Anyway, I’m straying from the point. I was talking to my colleague in the floral leggings about the caretaker having the goat destroyed. ‘Typical,’ she said. ‘Some male can’t control his libido, and the innocent female has to pay the penalty.’
‘Yeah,’ I said, ‘maybe you should start a Goat Support Group.’ It was a nothing line, she didn’t really react, and I forgot about it. A few weeks later, I was called into the principal’s office and he explained to me that there had been an official complaint about my goat remark.

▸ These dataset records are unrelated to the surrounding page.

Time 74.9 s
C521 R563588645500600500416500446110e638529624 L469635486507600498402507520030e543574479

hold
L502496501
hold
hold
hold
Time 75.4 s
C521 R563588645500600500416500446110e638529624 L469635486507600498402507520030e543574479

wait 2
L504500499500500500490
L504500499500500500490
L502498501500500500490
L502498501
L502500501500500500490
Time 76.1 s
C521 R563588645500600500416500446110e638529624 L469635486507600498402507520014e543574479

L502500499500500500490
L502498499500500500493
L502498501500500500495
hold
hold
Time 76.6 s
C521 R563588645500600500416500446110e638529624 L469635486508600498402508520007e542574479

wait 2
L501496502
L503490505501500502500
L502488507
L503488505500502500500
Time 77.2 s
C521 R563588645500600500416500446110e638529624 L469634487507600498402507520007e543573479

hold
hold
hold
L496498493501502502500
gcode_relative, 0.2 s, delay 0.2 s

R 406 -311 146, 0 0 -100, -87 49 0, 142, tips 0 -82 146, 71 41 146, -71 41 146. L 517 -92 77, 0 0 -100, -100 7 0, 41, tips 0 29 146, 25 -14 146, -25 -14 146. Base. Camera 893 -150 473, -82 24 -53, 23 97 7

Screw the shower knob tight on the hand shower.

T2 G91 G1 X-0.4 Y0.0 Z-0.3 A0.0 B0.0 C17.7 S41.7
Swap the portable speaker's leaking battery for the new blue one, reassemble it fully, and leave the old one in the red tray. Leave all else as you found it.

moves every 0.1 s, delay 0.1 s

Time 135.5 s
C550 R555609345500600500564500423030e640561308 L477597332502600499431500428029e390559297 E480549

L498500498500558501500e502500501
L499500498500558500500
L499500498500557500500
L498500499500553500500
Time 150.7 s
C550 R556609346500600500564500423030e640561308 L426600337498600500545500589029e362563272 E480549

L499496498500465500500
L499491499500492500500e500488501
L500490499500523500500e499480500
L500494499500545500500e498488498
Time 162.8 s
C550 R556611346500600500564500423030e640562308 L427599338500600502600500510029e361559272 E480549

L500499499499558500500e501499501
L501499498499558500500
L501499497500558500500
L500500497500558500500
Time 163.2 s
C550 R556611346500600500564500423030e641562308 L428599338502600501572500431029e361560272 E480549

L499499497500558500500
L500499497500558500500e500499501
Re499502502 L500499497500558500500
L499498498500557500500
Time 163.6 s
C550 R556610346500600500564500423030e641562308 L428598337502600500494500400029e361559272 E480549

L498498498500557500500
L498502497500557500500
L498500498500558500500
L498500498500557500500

On Friday, January 19th, 1990, against the advice of hecklers everywhere, I finally gave up my day-job. Suddenly, I was a full-time professional comedian. That night I went to Sainsbury’s with Lisa and we combed the shelves for half-price offers and ‘eat within the next twenty minutes’ stickers. I had explained to her that things were going to be tough. I had ten gigs lined up for the last twelve days of January, and another twenty-five lined up for February. We’d probably be OK.
The 4-X gigs were going from strength to strength. We were even getting ticket touts outside. One visiting comic described it as being like a ‘Frank rally’, but most of the acts seemed to have a good time. One exception was Sean Hughes, now a regular on BBC’s Never Mind the Buzzcocks. Sean, an Irishman, was a very good stand-up, and he
was booked to close the show in King’s Heath with a half-hour set. I introduced him and then wandered off into the corridor to have a fag. I was still smoking on stage at this point. I wanted to quit, but the brilliant Scottish comedy-magician, Gerry Sadowitz, a man who would sit with me in the back-bar of the Comedy Store talking comedy into the early hours, and saying very supportive things about my act, advised me against it. He reckoned that my comic timing had become reliant on the rhythm of my smoking. If I lost the ciggie, Gerry maintained, the whole thing could collapse like a house of cards.
It turned out he was wrong, but I loved the way he talked so intensely about comedy. I was in a Montreal theatre in the summer of ’91 when Gerry got thumped on stage by a French-Canadian punter enraged by an act that had begun, ‘Greetings, moose-fuckers’, and gone on to describe how smelly French people are.
Anyway, Sean Hughes at the 4-X. About ten minutes into his set, Sean began a bit about the IRA. Now I’d seen this routine before, and I knew that it very cleverly avoided all the pitfalls of talking about such a touchy subject, and was, in fact, really funny and not offensive. However, Birmingham, at that time, was not a good place to do IRA material. The Birmingham pub bombings in the early seventies had hit everyone very hard. It was a horrible time, and the memory lingered, as it probably will for many years to come. I had drunk in the two pubs that were blown up, and, like a lot of people, I knew it could easily have been me that night. Consequently, two blokes went off at Sean, gave him a load of abuse and, when they felt they had had their say, noisily stormed out, shoving their way past me in the corridor. Sean was understandably a bit thrown, and when he finished, although he got good applause, there was a tense atmosphere in the room. When it gets tense in a comedy club, it is the compere’s job to release the pressure-valve a bit. ‘Well,’ I said on my return to the stage, ‘what happened there? I was standing in the corridor having a fag and two blokes came past, shouting about somebody called Iris Hunt.’